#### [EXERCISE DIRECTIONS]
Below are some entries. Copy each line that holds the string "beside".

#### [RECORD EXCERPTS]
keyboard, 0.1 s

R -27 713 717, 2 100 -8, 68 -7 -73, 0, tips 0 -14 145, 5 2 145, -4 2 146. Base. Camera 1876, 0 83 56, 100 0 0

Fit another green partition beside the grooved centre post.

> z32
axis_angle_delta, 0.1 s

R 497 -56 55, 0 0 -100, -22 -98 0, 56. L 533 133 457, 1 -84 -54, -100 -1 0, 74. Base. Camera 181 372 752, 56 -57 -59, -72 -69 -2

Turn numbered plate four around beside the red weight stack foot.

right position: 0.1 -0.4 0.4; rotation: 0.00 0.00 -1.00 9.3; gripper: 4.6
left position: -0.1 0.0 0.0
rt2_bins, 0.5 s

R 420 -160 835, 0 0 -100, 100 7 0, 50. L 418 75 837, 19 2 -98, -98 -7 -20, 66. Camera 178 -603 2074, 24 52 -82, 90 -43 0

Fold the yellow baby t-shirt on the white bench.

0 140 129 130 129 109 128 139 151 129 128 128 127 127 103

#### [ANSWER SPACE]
Fit another green partition beside the grooved centre post.
Turn numbered plate four around beside the red weight stack foot.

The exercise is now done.